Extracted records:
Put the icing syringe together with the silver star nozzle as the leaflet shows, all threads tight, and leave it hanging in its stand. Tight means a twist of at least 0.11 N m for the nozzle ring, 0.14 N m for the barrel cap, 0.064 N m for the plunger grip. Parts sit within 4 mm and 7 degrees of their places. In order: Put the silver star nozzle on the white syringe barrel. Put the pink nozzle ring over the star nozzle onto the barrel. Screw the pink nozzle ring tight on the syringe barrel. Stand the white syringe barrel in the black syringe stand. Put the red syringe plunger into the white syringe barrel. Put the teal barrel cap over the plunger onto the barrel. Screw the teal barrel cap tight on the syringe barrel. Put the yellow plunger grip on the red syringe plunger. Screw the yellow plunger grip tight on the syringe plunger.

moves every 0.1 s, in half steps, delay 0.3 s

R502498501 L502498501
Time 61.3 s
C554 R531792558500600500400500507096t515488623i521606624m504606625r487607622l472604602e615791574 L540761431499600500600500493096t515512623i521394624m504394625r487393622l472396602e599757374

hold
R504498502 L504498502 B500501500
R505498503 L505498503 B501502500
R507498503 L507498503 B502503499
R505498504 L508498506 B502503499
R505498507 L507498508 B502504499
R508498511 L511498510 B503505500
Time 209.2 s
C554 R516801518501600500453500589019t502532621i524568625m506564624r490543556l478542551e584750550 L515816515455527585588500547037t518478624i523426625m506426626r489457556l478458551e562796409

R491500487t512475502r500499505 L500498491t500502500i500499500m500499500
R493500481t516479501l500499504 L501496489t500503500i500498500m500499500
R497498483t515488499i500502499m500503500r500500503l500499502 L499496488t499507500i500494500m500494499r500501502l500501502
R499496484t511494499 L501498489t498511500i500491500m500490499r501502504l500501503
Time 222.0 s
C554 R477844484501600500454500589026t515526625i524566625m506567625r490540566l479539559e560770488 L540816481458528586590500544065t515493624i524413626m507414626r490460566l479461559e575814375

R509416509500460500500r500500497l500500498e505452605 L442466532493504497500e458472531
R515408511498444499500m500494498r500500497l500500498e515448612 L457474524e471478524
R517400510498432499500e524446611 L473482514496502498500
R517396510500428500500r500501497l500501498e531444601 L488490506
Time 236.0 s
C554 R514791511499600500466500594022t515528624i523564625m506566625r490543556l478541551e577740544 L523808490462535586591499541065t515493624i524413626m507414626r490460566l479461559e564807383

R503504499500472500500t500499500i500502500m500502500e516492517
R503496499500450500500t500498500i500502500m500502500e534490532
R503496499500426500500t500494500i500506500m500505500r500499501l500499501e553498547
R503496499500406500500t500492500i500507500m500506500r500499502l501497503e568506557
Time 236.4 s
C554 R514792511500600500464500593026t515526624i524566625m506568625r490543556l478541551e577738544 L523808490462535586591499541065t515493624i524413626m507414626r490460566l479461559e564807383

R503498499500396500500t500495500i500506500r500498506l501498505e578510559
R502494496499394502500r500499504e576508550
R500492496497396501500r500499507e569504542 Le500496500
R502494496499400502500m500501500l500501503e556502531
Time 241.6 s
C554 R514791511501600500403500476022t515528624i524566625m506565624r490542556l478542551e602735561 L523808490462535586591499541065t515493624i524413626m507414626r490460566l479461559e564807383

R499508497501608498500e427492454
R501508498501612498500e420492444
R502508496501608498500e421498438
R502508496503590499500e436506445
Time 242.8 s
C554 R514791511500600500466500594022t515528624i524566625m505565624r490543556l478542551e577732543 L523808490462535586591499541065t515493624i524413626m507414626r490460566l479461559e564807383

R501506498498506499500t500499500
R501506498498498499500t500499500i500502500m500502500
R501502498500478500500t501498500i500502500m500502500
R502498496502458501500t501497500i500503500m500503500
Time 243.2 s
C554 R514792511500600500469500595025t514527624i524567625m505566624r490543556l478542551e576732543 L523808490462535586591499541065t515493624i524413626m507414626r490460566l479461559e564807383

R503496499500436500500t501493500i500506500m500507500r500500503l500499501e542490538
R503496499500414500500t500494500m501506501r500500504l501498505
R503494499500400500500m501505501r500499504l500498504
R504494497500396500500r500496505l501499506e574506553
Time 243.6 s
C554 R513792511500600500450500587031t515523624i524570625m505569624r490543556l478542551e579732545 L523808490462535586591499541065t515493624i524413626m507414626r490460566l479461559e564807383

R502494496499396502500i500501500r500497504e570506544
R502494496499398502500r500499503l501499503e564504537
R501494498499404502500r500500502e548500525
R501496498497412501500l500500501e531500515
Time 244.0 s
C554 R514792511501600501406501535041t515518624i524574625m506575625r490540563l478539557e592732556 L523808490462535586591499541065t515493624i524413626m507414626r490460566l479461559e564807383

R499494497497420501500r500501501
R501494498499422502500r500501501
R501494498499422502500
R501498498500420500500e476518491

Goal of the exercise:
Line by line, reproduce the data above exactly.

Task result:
Put the icing syringe together with the silver star nozzle as the leaflet shows, all threads tight, and leave it hanging in its stand. Tight means a twist of at least 0.11 N m for the nozzle ring, 0.14 N m for the barrel cap, 0.064 N m for the plunger grip. Parts sit within 4 mm and 7 degrees of their places. In order: Put the silver star nozzle on the white syringe barrel. Put the pink nozzle ring over the star nozzle onto the barrel. Screw the pink nozzle ring tight on the syringe barrel. Stand the white syringe barrel in the black syringe stand. Put the red syringe plunger into the white syringe barrel. Put the teal barrel cap over the plunger onto the barrel. Screw the teal barrel cap tight on the syringe barrel. Put the yellow plunger grip on the red syringe plunger. Screw the yellow plunger grip tight on the syringe plunger.

moves every 0.1 s, in half steps, delay 0.3 s

R502498501 L502498501
Time 61.3 s
C554 R531792558500600500400500507096t515488623i521606624m504606625r487607622l472604602e615791574 L540761431499600500600500493096t515512623i521394624m504394625r487393622l472396602e599757374

hold
R504498502 L504498502 B500501500
R505498503 L505498503 B501502500
R507498503 L507498503 B502503499
R505498504 L508498506 B502503499
R505498507 L507498508 B502504499
R508498511 L511498510 B503505500
Time 209.2 s
C554 R516801518501600500453500589019t502532621i524568625m506564624r490543556l478542551e584750550 L515816515455527585588500547037t518478624i523426625m506426626r489457556l478458551e562796409

R491500487t512475502r500499505 L500498491t500502500i500499500m500499500
R493500481t516479501l500499504 L501496489t500503500i500498500m500499500
R497498483t515488499i500502499m500503500r500500503l500499502 L499496488t499507500i500494500m500494499r500501502l500501502
R499496484t511494499 L501498489t498511500i500491500m500490499r501502504l500501503
Time 222.0 s
C554 R477844484501600500454500589026t515526625i524566625m506567625r490540566l479539559e560770488 L540816481458528586590500544065t515493624i524413626m507414626r490460566l479461559e575814375

R509416509500460500500r500500497l500500498e505452605 L442466532493504497500e458472531
R515408511498444499500m500494498r500500497l500500498e515448612 L457474524e471478524
R517400510498432499500e524446611 L473482514496502498500
R517396510500428500500r500501497l500501498e531444601 L488490506
Time 236.0 s
C554 R514791511499600500466500594022t515528624i523564625m506566625r490543556l478541551e577740544 L523808490462535586591499541065t515493624i524413626m507414626r490460566l479461559e564807383

R503504499500472500500t500499500i500502500m500502500e516492517
R503496499500450500500t500498500i500502500m500502500e534490532
R503496499500426500500t500494500i500506500m500505500r500499501l500499501e553498547
R503496499500406500500t500492500i500507500m500506500r500499502l501497503e568506557
Time 236.4 s
C554 R514792511500600500464500593026t515526624i524566625m506568625r490543556l478541551e577738544 L523808490462535586591499541065t515493624i524413626m507414626r490460566l479461559e564807383

R503498499500396500500t500495500i500506500r500498506l501498505e578510559
R502494496499394502500r500499504e576508550
R500492496497396501500r500499507e569504542 Le500496500
R502494496499400502500m500501500l500501503e556502531
Time 241.6 s
C554 R514791511501600500403500476022t515528624i524566625m506565624r490542556l478542551e602735561 L523808490462535586591499541065t515493624i524413626m507414626r490460566l479461559e564807383

R499508497501608498500e427492454
R501508498501612498500e420492444
R502508496501608498500e421498438
R502508496503590499500e436506445
Time 242.8 s
C554 R514791511500600500466500594022t515528624i524566625m505565624r490543556l478542551e577732543 L523808490462535586591499541065t515493624i524413626m507414626r490460566l479461559e564807383

R501506498498506499500t500499500
R501506498498498499500t500499500i500502500m500502500
R501502498500478500500t501498500i500502500m500502500
R502498496502458501500t501497500i500503500m500503500
Time 243.2 s
C554 R514792511500600500469500595025t514527624i524567625m505566624r490543556l478542551e576732543 L523808490462535586591499541065t515493624i524413626m507414626r490460566l479461559e564807383

R503496499500436500500t501493500i500506500m500507500r500500503l500499501e542490538
R503496499500414500500t500494500m501506501r500500504l501498505
R503494499500400500500m501505501r500499504l500498504
R504494497500396500500r500496505l501499506e574506553
Time 243.6 s
C554 R513792511500600500450500587031t515523624i524570625m505569624r490543556l478542551e579732545 L523808490462535586591499541065t515493624i524413626m507414626r490460566l479461559e564807383

R502494496499396502500i500501500r500497504e570506544
R502494496499398502500r500499503l501499503e564504537
R501494498499404502500r500500502e548500525
R501496498497412501500l500500501e531500515
Time 244.0 s
C554 R514792511501600501406501535041t515518624i524574625m506575625r490540563l478539557e592732556 L523808490462535586591499541065t515493624i524413626m507414626r490460566l479461559e564807383

R499494497497420501500r500501501
R501494498499422502500r500501501
R501494498499422502500
R501498498500420500500e476518491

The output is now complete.